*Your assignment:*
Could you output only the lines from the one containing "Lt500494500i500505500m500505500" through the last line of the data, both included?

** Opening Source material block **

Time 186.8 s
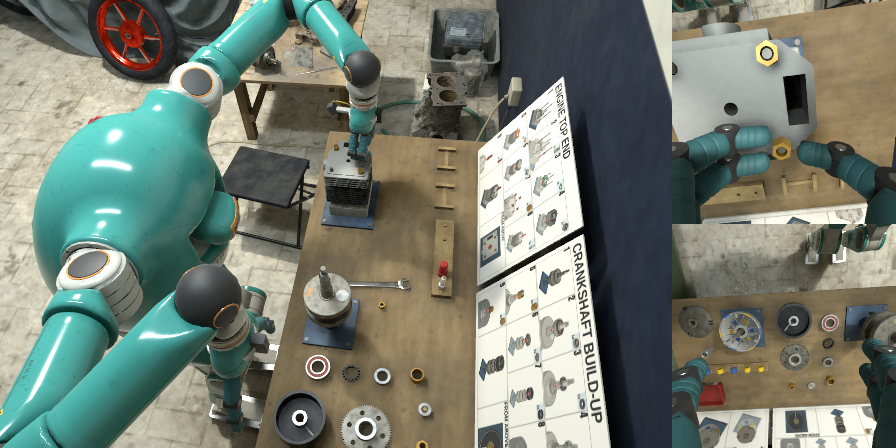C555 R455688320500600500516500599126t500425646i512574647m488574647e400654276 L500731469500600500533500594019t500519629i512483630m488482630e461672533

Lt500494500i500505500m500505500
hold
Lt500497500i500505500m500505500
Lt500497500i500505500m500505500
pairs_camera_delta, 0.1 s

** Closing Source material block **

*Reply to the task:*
Lt500494500i500505500m500505500
hold
Lt500497500i500505500m500505500
Lt500497500i500505500m500505500
pairs_camera_delta, 0.1 s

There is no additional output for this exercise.